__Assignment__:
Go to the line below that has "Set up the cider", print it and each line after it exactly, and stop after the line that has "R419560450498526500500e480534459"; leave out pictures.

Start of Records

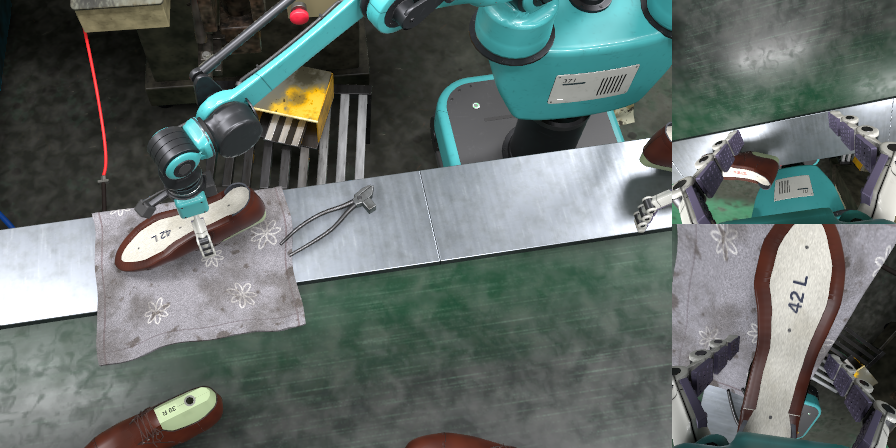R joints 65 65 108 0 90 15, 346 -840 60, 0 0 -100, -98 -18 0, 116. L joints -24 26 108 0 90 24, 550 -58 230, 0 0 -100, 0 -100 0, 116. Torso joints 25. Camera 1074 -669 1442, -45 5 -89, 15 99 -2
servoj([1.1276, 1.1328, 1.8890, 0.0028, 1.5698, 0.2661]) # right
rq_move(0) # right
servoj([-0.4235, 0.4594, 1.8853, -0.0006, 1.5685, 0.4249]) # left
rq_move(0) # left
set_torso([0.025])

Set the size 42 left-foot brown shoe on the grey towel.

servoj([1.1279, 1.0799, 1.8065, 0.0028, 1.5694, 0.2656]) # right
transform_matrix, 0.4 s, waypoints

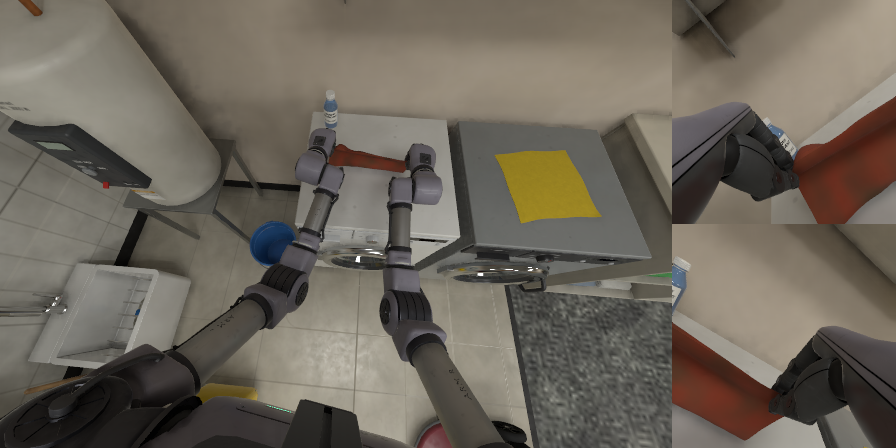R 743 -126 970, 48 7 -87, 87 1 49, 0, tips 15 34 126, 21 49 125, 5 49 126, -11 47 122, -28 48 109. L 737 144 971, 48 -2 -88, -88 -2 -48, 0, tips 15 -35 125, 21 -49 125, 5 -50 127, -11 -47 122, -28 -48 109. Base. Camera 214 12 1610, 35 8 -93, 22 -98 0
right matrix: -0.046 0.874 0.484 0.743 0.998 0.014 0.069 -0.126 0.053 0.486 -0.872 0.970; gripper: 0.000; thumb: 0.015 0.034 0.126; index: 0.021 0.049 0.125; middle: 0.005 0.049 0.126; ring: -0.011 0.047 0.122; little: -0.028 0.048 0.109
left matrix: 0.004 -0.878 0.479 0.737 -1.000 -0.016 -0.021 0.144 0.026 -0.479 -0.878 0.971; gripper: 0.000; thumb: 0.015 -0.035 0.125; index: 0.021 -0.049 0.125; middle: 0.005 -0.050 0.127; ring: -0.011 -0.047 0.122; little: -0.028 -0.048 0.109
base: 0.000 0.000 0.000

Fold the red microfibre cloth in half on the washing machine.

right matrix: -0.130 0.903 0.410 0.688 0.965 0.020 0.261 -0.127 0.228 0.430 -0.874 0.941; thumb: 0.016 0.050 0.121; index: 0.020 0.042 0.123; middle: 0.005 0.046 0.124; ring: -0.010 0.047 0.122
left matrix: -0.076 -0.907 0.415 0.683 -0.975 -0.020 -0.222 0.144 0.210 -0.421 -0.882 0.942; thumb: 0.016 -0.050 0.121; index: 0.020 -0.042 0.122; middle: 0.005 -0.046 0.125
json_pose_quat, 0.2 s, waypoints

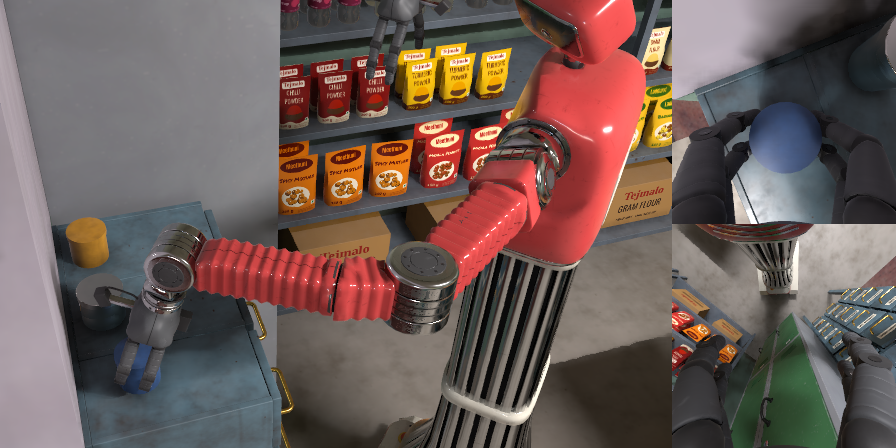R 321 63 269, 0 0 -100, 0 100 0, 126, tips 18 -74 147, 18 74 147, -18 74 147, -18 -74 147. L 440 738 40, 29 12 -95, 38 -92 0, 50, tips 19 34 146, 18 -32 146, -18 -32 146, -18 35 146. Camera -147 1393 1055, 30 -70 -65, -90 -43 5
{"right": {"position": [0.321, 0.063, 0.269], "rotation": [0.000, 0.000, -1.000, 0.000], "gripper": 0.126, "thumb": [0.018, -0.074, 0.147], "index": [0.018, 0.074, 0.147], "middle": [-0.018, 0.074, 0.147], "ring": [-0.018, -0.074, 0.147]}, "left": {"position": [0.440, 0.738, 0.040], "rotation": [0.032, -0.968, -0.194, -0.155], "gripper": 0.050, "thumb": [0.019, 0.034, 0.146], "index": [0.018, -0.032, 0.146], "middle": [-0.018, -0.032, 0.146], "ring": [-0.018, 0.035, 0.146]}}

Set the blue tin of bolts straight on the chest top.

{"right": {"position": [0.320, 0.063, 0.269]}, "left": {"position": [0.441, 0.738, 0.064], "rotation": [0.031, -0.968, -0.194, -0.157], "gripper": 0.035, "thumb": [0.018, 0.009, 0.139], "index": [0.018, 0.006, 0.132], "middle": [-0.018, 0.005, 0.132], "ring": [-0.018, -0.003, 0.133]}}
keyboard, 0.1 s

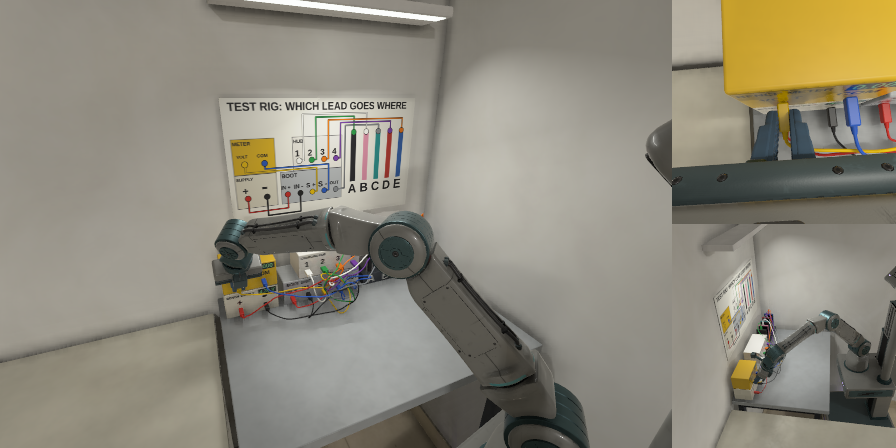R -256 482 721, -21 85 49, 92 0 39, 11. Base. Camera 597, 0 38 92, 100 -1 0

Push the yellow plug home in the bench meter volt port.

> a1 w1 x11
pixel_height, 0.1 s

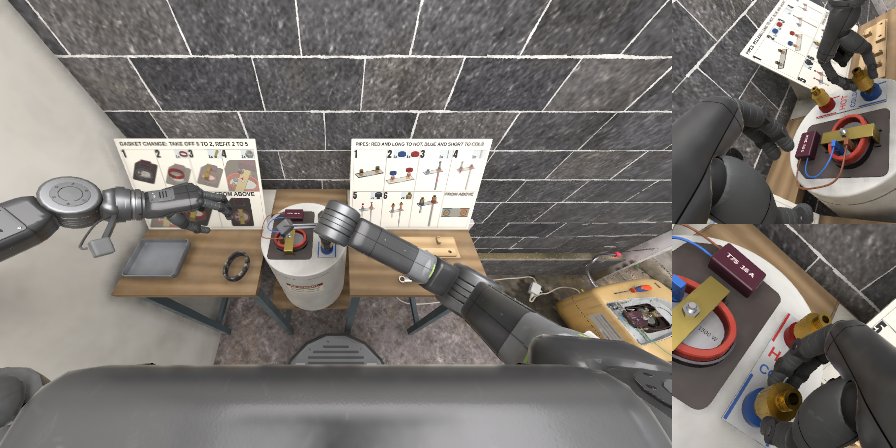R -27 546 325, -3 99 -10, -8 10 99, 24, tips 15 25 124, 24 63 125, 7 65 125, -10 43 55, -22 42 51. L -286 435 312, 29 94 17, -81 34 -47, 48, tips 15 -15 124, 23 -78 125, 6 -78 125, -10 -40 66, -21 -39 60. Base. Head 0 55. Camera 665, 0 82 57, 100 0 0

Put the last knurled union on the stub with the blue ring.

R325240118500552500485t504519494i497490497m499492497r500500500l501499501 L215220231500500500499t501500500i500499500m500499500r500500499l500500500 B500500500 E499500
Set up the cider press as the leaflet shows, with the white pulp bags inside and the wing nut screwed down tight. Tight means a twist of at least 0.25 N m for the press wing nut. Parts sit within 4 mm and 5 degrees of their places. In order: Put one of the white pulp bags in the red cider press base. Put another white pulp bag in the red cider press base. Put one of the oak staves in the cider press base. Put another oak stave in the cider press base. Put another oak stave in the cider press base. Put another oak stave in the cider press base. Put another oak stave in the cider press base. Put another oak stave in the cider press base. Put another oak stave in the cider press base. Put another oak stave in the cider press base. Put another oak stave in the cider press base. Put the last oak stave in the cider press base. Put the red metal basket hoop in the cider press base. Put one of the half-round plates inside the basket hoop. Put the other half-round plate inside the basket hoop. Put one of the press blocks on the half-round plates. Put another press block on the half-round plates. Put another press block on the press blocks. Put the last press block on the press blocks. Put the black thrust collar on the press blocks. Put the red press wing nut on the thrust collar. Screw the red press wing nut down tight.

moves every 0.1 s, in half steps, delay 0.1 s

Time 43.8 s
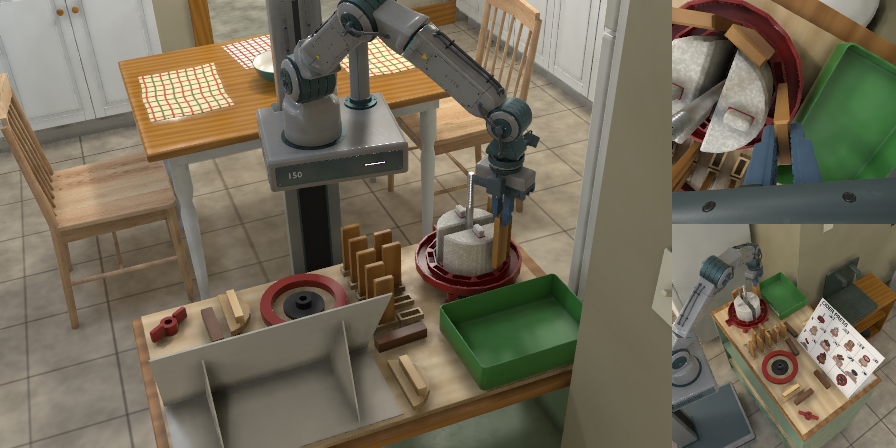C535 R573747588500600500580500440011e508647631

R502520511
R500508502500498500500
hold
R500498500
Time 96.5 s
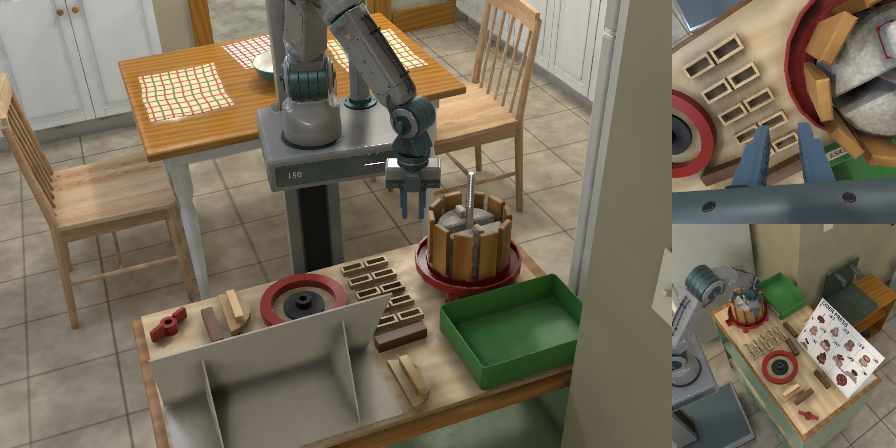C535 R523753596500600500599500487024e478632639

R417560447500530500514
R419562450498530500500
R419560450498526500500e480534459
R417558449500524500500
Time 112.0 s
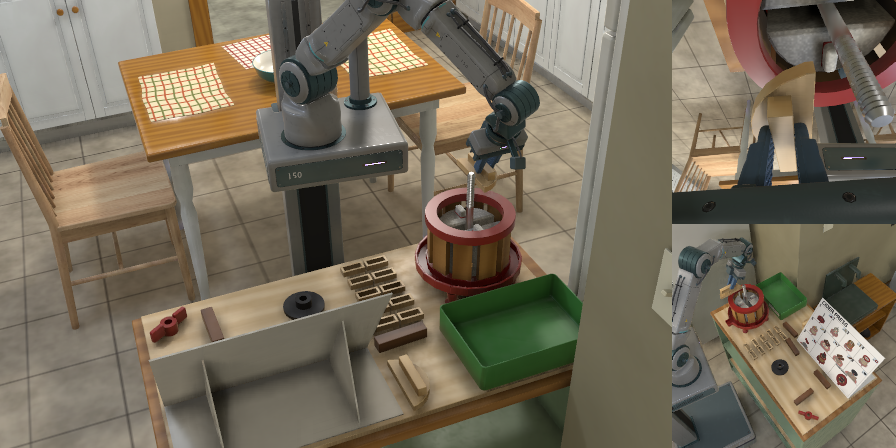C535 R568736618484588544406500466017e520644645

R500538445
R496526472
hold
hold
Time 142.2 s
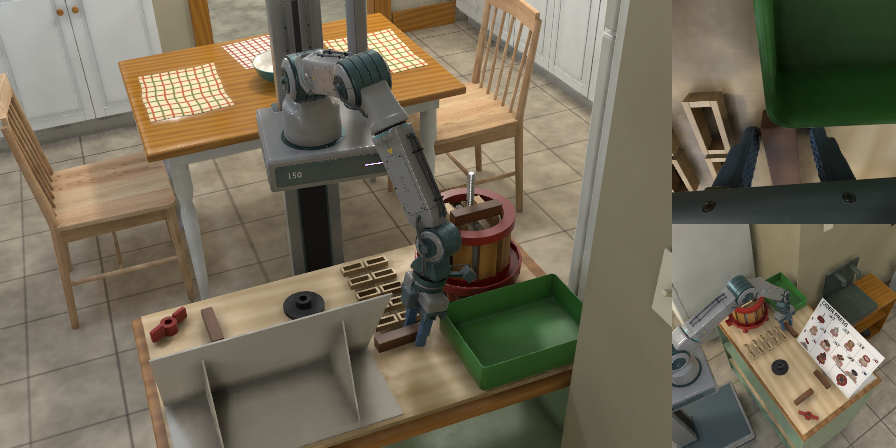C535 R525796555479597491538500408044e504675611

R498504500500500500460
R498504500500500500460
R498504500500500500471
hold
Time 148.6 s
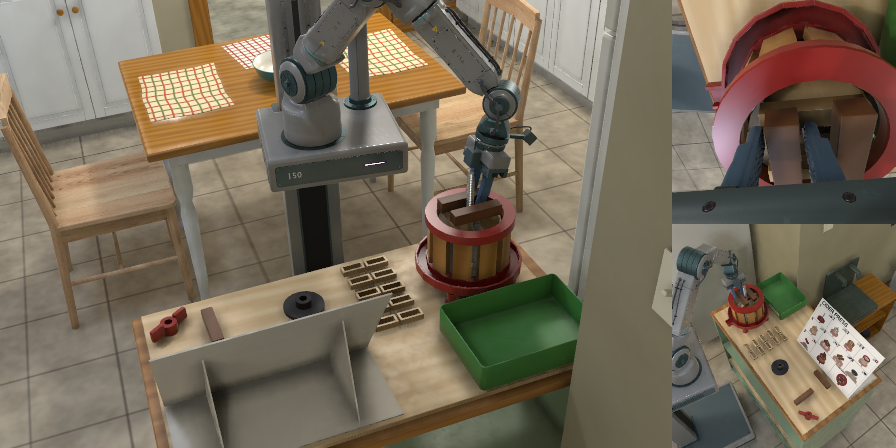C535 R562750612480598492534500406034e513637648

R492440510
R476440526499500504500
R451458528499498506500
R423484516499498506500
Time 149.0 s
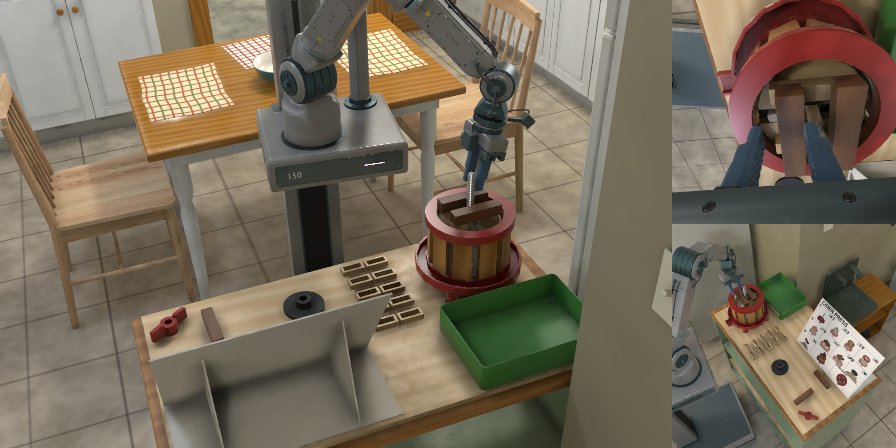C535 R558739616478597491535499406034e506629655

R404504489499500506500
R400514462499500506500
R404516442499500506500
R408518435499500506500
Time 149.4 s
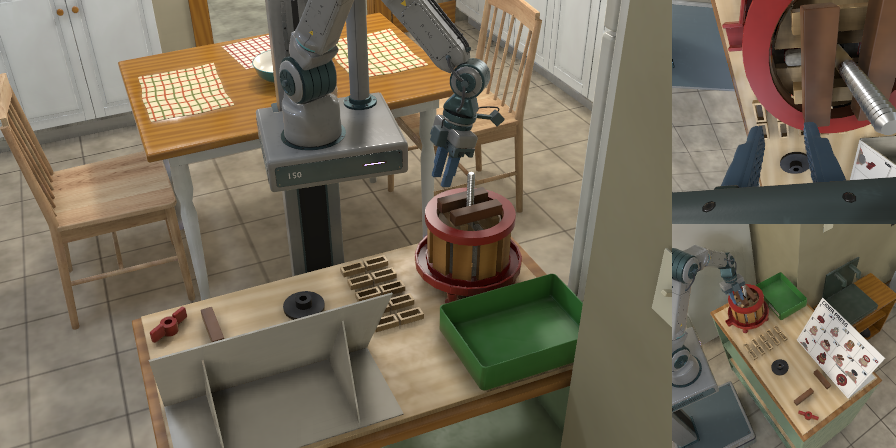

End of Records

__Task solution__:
Set up the cider press as the leaflet shows, with the white pulp bags inside and the wing nut screwed down tight. Tight means a twist of at least 0.25 N m for the press wing nut. Parts sit within 4 mm and 5 degrees of their places. In order: Put one of the white pulp bags in the red cider press base. Put another white pulp bag in the red cider press base. Put one of the oak staves in the cider press base. Put another oak stave in the cider press base. Put another oak stave in the cider press base. Put another oak stave in the cider press base. Put another oak stave in the cider press base. Put another oak stave in the cider press base. Put another oak stave in the cider press base. Put another oak stave in the cider press base. Put another oak stave in the cider press base. Put the last oak stave in the cider press base. Put the red metal basket hoop in the cider press base. Put one of the half-round plates inside the basket hoop. Put the other half-round plate inside the basket hoop. Put one of the press blocks on the half-round plates. Put another press block on the half-round plates. Put another press block on the press blocks. Put the last press block on the press blocks. Put the black thrust collar on the press blocks. Put the red press wing nut on the thrust collar. Screw the red press wing nut down tight.

moves every 0.1 s, in half steps, delay 0.1 s

Time 43.8 s
C535 R573747588500600500580500440011e508647631

R502520511
R500508502500498500500
hold
R500498500
Time 96.5 s
C535 R523753596500600500599500487024e478632639

R417560447500530500514
R419562450498530500500
R419560450498526500500e480534459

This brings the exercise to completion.